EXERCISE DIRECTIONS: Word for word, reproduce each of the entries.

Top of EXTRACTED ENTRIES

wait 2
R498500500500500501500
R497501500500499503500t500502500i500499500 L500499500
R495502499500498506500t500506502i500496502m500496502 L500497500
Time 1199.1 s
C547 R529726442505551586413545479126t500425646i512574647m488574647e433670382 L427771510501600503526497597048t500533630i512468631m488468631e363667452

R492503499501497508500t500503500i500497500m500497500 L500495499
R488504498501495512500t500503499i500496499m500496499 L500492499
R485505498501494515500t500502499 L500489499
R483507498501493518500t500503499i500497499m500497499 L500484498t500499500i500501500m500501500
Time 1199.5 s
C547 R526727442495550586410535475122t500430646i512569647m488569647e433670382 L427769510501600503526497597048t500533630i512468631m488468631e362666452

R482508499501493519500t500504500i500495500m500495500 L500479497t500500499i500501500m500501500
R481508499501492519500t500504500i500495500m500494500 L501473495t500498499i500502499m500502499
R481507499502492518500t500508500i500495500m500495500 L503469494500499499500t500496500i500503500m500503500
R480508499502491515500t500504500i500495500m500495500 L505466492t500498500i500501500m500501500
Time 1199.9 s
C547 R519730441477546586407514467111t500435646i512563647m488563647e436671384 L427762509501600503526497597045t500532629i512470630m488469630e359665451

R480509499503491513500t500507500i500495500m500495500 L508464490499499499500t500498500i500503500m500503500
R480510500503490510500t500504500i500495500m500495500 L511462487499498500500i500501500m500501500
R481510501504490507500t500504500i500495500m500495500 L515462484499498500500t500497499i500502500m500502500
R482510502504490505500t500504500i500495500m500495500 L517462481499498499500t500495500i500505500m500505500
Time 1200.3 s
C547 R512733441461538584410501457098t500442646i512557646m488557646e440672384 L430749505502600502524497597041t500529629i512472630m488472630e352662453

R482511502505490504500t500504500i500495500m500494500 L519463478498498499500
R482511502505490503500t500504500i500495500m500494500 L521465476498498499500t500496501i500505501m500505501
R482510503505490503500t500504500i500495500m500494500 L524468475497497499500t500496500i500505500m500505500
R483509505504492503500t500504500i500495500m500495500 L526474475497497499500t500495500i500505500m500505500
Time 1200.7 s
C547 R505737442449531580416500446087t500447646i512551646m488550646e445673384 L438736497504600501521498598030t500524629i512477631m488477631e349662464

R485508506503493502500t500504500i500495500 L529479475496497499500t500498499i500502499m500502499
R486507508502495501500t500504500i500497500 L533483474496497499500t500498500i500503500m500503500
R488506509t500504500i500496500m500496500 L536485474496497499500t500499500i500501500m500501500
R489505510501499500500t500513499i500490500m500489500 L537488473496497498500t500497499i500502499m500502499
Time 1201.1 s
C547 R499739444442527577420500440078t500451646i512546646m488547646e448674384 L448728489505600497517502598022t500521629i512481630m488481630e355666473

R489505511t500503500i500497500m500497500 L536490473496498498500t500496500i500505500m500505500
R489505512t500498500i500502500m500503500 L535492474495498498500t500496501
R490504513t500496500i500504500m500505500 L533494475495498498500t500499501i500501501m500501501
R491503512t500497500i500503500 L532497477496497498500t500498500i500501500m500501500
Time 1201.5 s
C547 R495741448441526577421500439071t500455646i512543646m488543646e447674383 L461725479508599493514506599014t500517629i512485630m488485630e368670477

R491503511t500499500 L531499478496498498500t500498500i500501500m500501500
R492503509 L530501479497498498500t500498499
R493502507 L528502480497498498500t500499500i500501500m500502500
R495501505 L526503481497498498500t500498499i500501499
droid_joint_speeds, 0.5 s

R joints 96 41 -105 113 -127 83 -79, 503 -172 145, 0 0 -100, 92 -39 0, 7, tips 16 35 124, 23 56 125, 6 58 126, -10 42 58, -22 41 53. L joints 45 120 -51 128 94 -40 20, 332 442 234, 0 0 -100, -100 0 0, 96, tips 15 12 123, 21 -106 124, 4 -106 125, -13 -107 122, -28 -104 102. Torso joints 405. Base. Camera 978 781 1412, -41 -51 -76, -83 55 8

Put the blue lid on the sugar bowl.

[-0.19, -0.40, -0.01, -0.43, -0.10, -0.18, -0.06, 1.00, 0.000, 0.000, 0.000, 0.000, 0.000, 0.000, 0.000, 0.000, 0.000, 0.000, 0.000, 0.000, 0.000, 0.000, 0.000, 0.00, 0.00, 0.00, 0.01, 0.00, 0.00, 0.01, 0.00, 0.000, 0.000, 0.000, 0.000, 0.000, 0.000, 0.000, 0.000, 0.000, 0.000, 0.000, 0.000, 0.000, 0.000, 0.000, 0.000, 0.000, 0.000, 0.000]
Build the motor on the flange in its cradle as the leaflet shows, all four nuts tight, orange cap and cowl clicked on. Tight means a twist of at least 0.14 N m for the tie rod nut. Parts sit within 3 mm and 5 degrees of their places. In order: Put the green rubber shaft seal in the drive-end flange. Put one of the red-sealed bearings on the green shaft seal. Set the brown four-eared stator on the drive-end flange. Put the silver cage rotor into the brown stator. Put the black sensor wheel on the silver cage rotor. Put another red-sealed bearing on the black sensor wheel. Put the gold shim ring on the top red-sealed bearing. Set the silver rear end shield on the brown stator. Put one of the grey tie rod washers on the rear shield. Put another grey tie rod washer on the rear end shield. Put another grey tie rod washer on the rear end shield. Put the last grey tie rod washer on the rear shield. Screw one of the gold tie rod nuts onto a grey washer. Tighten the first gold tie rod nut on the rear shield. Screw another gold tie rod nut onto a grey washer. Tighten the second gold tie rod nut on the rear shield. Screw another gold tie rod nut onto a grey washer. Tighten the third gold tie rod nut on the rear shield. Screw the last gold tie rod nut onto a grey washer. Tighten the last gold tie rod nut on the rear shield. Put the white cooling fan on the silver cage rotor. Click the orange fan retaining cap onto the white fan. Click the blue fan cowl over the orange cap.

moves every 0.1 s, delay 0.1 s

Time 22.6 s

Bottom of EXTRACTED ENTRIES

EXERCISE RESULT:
wait 2
R498500500500500501500
R497501500500499503500t500502500i500499500 L500499500
R495502499500498506500t500506502i500496502m500496502 L500497500
Time 1199.1 s
C547 R529726442505551586413545479126t500425646i512574647m488574647e433670382 L427771510501600503526497597048t500533630i512468631m488468631e363667452

R492503499501497508500t500503500i500497500m500497500 L500495499
R488504498501495512500t500503499i500496499m500496499 L500492499
R485505498501494515500t500502499 L500489499
R483507498501493518500t500503499i500497499m500497499 L500484498t500499500i500501500m500501500
Time 1199.5 s
C547 R526727442495550586410535475122t500430646i512569647m488569647e433670382 L427769510501600503526497597048t500533630i512468631m488468631e362666452

R482508499501493519500t500504500i500495500m500495500 L500479497t500500499i500501500m500501500
R481508499501492519500t500504500i500495500m500494500 L501473495t500498499i500502499m500502499
R481507499502492518500t500508500i500495500m500495500 L503469494500499499500t500496500i500503500m500503500
R480508499502491515500t500504500i500495500m500495500 L505466492t500498500i500501500m500501500
Time 1199.9 s
C547 R519730441477546586407514467111t500435646i512563647m488563647e436671384 L427762509501600503526497597045t500532629i512470630m488469630e359665451

R480509499503491513500t500507500i500495500m500495500 L508464490499499499500t500498500i500503500m500503500
R480510500503490510500t500504500i500495500m500495500 L511462487499498500500i500501500m500501500
R481510501504490507500t500504500i500495500m500495500 L515462484499498500500t500497499i500502500m500502500
R482510502504490505500t500504500i500495500m500495500 L517462481499498499500t500495500i500505500m500505500
Time 1200.3 s
C547 R512733441461538584410501457098t500442646i512557646m488557646e440672384 L430749505502600502524497597041t500529629i512472630m488472630e352662453

R482511502505490504500t500504500i500495500m500494500 L519463478498498499500
R482511502505490503500t500504500i500495500m500494500 L521465476498498499500t500496501i500505501m500505501
R482510503505490503500t500504500i500495500m500494500 L524468475497497499500t500496500i500505500m500505500
R483509505504492503500t500504500i500495500m500495500 L526474475497497499500t500495500i500505500m500505500
Time 1200.7 s
C547 R505737442449531580416500446087t500447646i512551646m488550646e445673384 L438736497504600501521498598030t500524629i512477631m488477631e349662464

R485508506503493502500t500504500i500495500 L529479475496497499500t500498499i500502499m500502499
R486507508502495501500t500504500i500497500 L533483474496497499500t500498500i500503500m500503500
R488506509t500504500i500496500m500496500 L536485474496497499500t500499500i500501500m500501500
R489505510501499500500t500513499i500490500m500489500 L537488473496497498500t500497499i500502499m500502499
Time 1201.1 s
C547 R499739444442527577420500440078t500451646i512546646m488547646e448674384 L448728489505600497517502598022t500521629i512481630m488481630e355666473

R489505511t500503500i500497500m500497500 L536490473496498498500t500496500i500505500m500505500
R489505512t500498500i500502500m500503500 L535492474495498498500t500496501
R490504513t500496500i500504500m500505500 L533494475495498498500t500499501i500501501m500501501
R491503512t500497500i500503500 L532497477496497498500t500498500i500501500m500501500
Time 1201.5 s
C547 R495741448441526577421500439071t500455646i512543646m488543646e447674383 L461725479508599493514506599014t500517629i512485630m488485630e368670477

R491503511t500499500 L531499478496498498500t500498500i500501500m500501500
R492503509 L530501479497498498500t500498499
R493502507 L528502480497498498500t500499500i500501500m500502500
R495501505 L526503481497498498500t500498499i500501499
droid_joint_speeds, 0.5 s

R joints 96 41 -105 113 -127 83 -79, 503 -172 145, 0 0 -100, 92 -39 0, 7, tips 16 35 124, 23 56 125, 6 58 126, -10 42 58, -22 41 53. L joints 45 120 -51 128 94 -40 20, 332 442 234, 0 0 -100, -100 0 0, 96, tips 15 12 123, 21 -106 124, 4 -106 125, -13 -107 122, -28 -104 102. Torso joints 405. Base. Camera 978 781 1412, -41 -51 -76, -83 55 8

Put the blue lid on the sugar bowl.

[-0.19, -0.40, -0.01, -0.43, -0.10, -0.18, -0.06, 1.00, 0.000, 0.000, 0.000, 0.000, 0.000, 0.000, 0.000, 0.000, 0.000, 0.000, 0.000, 0.000, 0.000, 0.000, 0.000, 0.00, 0.00, 0.00, 0.01, 0.00, 0.00, 0.01, 0.00, 0.000, 0.000, 0.000, 0.000, 0.000, 0.000, 0.000, 0.000, 0.000, 0.000, 0.000, 0.000, 0.000, 0.000, 0.000, 0.000, 0.000, 0.000, 0.000]
Build the motor on the flange in its cradle as the leaflet shows, all four nuts tight, orange cap and cowl clicked on. Tight means a twist of at least 0.14 N m for the tie rod nut. Parts sit within 3 mm and 5 degrees of their places. In order: Put the green rubber shaft seal in the drive-end flange. Put one of the red-sealed bearings on the green shaft seal. Set the brown four-eared stator on the drive-end flange. Put the silver cage rotor into the brown stator. Put the black sensor wheel on the silver cage rotor. Put another red-sealed bearing on the black sensor wheel. Put the gold shim ring on the top red-sealed bearing. Set the silver rear end shield on the brown stator. Put one of the grey tie rod washers on the rear shield. Put another grey tie rod washer on the rear end shield. Put another grey tie rod washer on the rear end shield. Put the last grey tie rod washer on the rear shield. Screw one of the gold tie rod nuts onto a grey washer. Tighten the first gold tie rod nut on the rear shield. Screw another gold tie rod nut onto a grey washer. Tighten the second gold tie rod nut on the rear shield. Screw another gold tie rod nut onto a grey washer. Tighten the third gold tie rod nut on the rear shield. Screw the last gold tie rod nut onto a grey washer. Tighten the last gold tie rod nut on the rear shield. Put the white cooling fan on the silver cage rotor. Click the orange fan retaining cap onto the white fan. Click the blue fan cowl over the orange cap.

moves every 0.1 s, delay 0.1 s

Time 22.6 s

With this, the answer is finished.